HR KPIs can help businesses leverage existing data, extract valuable insights, and create a plan. In this article, we are going to be talking about the ten key indicators that HR managers should take advantage of.
Table of Contents
What are recruiting KPIs?
Recruiting KPIs are metrics that help measure the effectiveness of the recruitment process. The KPIs leverage data to measure how far you are from reaching your hiring goals while guiding you to make strategic decisions that serve your business goals and objectives.
For instance, KPIs can guide you to channels that consistently offer high-quality candidates.
KPIs offer useful insights into the recruitment process. You can get insights on how you can connect with the target audience, how candidates respond to interviews and assessments, how quickly you can fill up a specific role and more.
You can also look at the recruiting benchmarks and compare them to the previous year/month to gauge recruitment success.
Characteristics of good recruiting KPIs
In a 2009 paper, Eckerson describes a number of characteristics of “good” KPIs.
- Sparse: Focus on the essential ones and leave the rest out. The general rule remains: the fewer, the better.
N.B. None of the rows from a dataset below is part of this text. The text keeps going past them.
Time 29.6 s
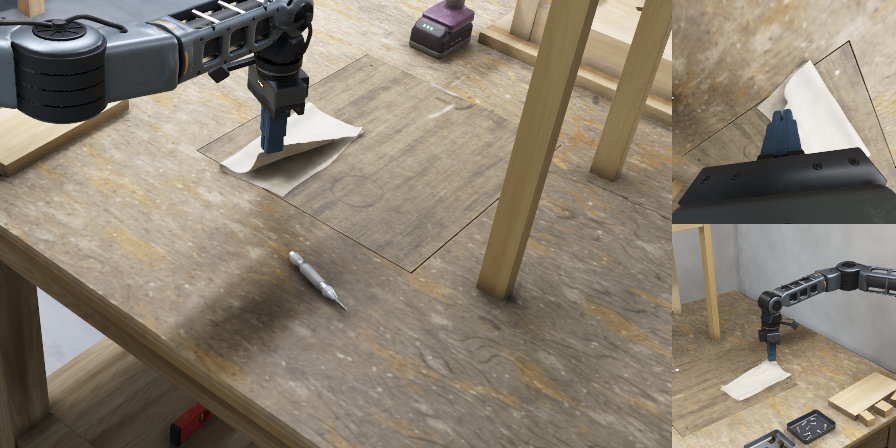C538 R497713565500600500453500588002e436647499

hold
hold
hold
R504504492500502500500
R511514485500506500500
- Drillable: You should be able to drill into detail. Why aren’t we meeting our recruitment cost target? What groups are the costliest to recruit? By drilling down you can more easily predict your future success and see where progress is lacking.
- Simple: Users need to understand the KPI. If it’s not simple, it’s hard to communicate and focus on.
- Actionable: The reason why HR only focuses on KPIs related to HR outcomes is that they can influence these. HR is not responsible for revenue or sales success. Only focus on the KPIs which outcomes you can affect.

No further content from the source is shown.